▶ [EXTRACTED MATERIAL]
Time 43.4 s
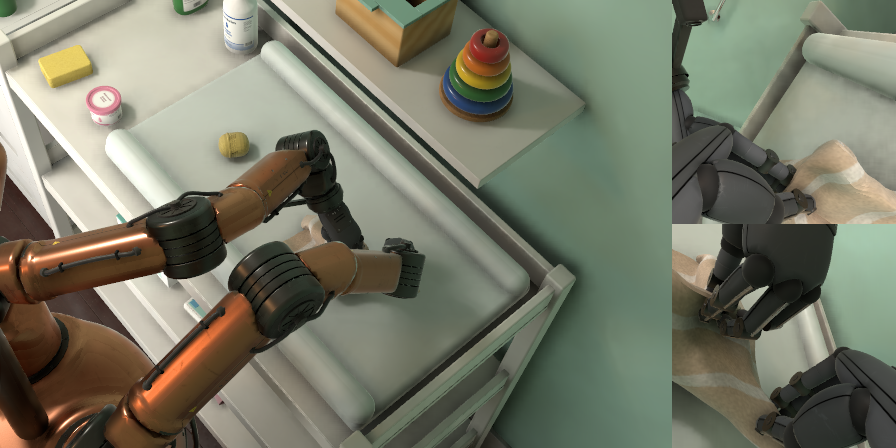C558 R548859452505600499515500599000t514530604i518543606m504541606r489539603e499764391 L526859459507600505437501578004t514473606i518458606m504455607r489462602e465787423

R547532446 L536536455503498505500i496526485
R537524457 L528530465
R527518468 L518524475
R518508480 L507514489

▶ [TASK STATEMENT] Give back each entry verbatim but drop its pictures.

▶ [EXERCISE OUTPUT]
Time 43.4 s
C558 R548859452505600499515500599000t514530604i518543606m504541606r489539603e499764391 L526859459507600505437501578004t514473606i518458606m504455607r489462602e465787423

R547532446 L536536455503498505500i496526485
R537524457 L528530465
R527518468 L518524475
R518508480 L507514489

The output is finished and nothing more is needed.